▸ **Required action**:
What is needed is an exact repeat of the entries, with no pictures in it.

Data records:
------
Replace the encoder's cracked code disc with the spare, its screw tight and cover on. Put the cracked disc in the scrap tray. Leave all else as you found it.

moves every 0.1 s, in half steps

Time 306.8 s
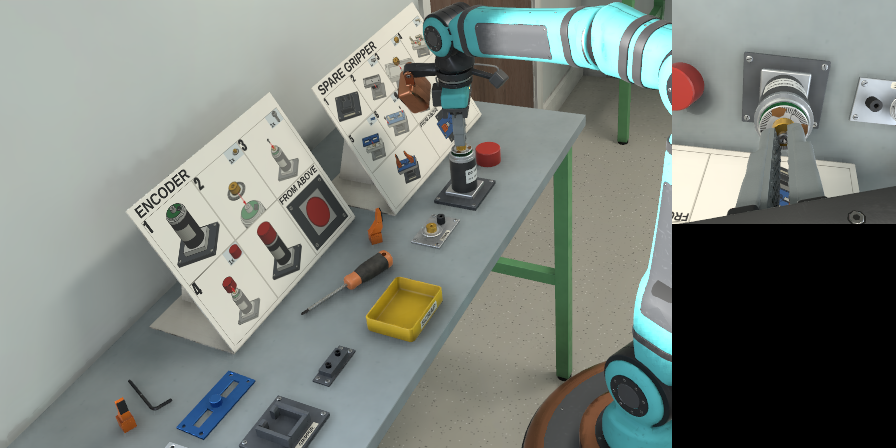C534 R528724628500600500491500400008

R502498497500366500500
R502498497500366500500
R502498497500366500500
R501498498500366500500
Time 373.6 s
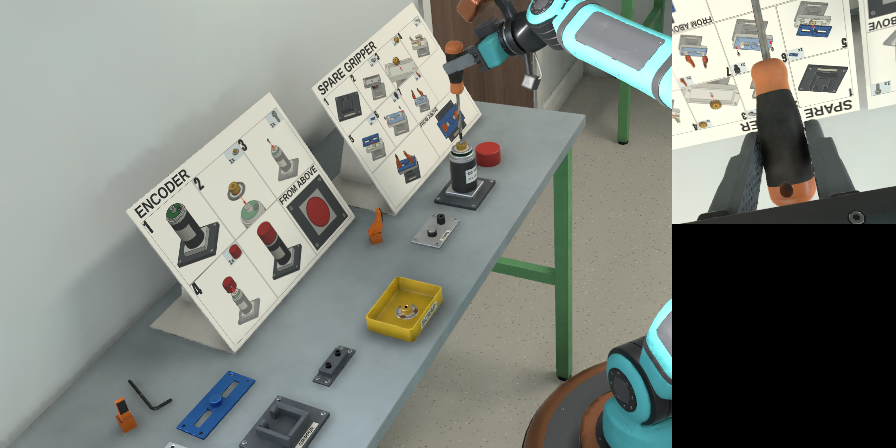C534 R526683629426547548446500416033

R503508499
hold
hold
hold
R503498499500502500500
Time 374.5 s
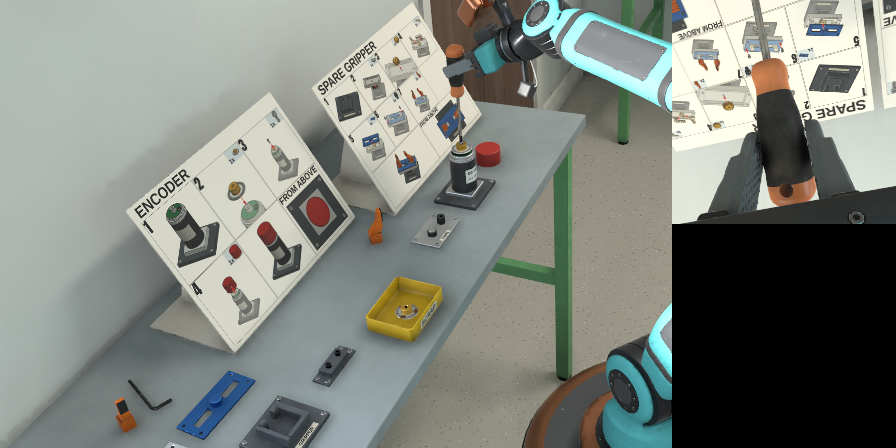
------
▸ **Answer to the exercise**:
Replace the encoder's cracked code disc with the spare, its screw tight and cover on. Put the cracked disc in the scrap tray. Leave all else as you found it.

moves every 0.1 s, in half steps

Time 306.8 s
C534 R528724628500600500491500400008

R502498497500366500500
R502498497500366500500
R502498497500366500500
R501498498500366500500
Time 373.6 s
C534 R526683629426547548446500416033

R503508499
hold
hold
hold
R503498499500502500500
Time 374.5 s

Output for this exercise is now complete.